According to reports coming through two young people have been killed by police in Diyarbakir, in the Kayapınar area. Earlier independent reports said that during a house raid by police a clash broke out and two wounded people threw themselves or were thrown out from the building, ANF News agency reported.

It is now claimed by eyewitnesses that in fact the two boys have been shot on the street by the police.

The governor of the city has told the press that two people died as a result of an armed clash.

Eyewitnesses contradict this version of events and claim that the two youngster have been shot on the street and no clash was lived.

BDP, İHD (Human Rights Association), Mazkum-Der and Diyarbakir lawyers are on the scene.

As circumstances of the death of two boys remain uncleared, new witnesses say the boys were shot by plain clothes policemen. Also people in the building say police have taken all the mobile phones in the building.

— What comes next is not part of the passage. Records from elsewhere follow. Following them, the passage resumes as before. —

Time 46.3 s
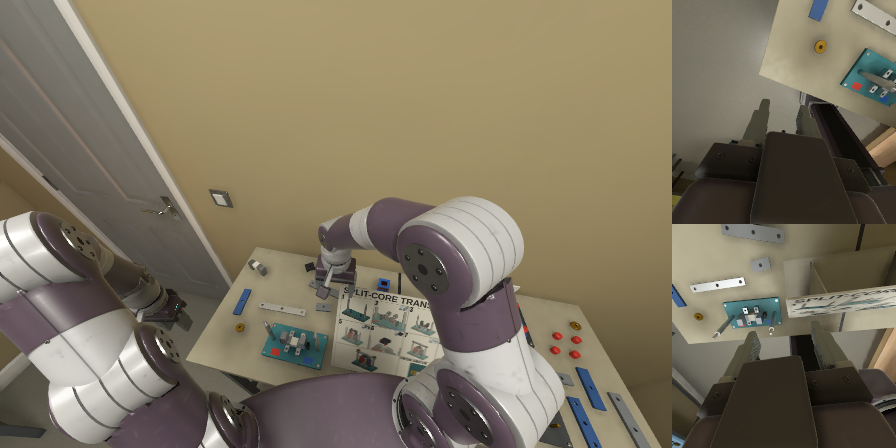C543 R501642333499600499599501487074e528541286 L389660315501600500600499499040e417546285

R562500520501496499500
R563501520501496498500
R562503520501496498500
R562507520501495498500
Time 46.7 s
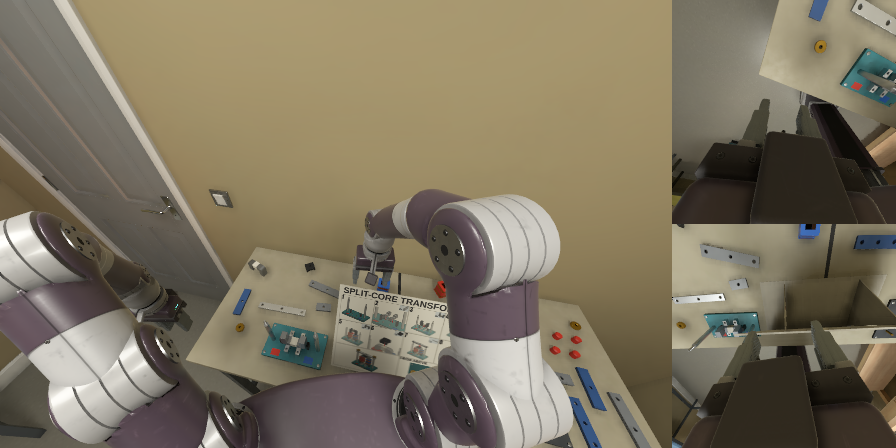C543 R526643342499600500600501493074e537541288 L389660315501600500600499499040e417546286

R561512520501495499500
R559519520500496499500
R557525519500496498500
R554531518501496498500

The raid comes after a botched Turkish strike in the region which killed 35 Kurdish civilians, prompting the PKK to issue a call for an "uprising."

Turkey's military command said it carried out the air strike after a spy drone spotted a group moving toward its sensitive southeastern border under cover of darkness late Wednesday, in an area known to be used by militants.

But Prime Minister Recep Tayyip Erdogan admitted Friday that the victims were smugglers and not separatist rebels as the army had originally claimed.

Since it was established in 1984, the PKK has been fighting the Turkish state, which still denies the constitutional existence of Kurds, to establish a Kurdish state in the south east of the country, sparking a conflict that has claimed some 45,000 lives.

But now its aim is the creation an autonomous Kurdish region and more cultural rights for ethnic Kurds who constitute the greatest minority in Turkey, numbering more than 20 million. A large Turkey's Kurdish community openly sympathise with the Kurdish PKK rebels.

PKK's demands included releasing PKK detainees, lifting the ban on education in Kurdish, paving the way for an autonomous democrat Kurdish system within Turkey, reducing pressure on the detained PKK leader Abdullah Öcalan, stopping military action against the Kurdish party and recomposing the Turkish constitution.

Turkey refuses to recognize its Kurdish population as a distinct minority. It has allowed some cultural rights such as limited broadcasts in the Kurdish language and private Kurdish language courses with the prodding of the European Union, but Kurdish politicians say the measures fall short of their expectations.

The PKK is considered as 'terrorist' organization by Ankara, U.S., the PKK continues to be on the blacklist list in EU despite court ruling which overturned a decision to place the Kurdish rebel group PKK and its political wing on the European Union's terror list.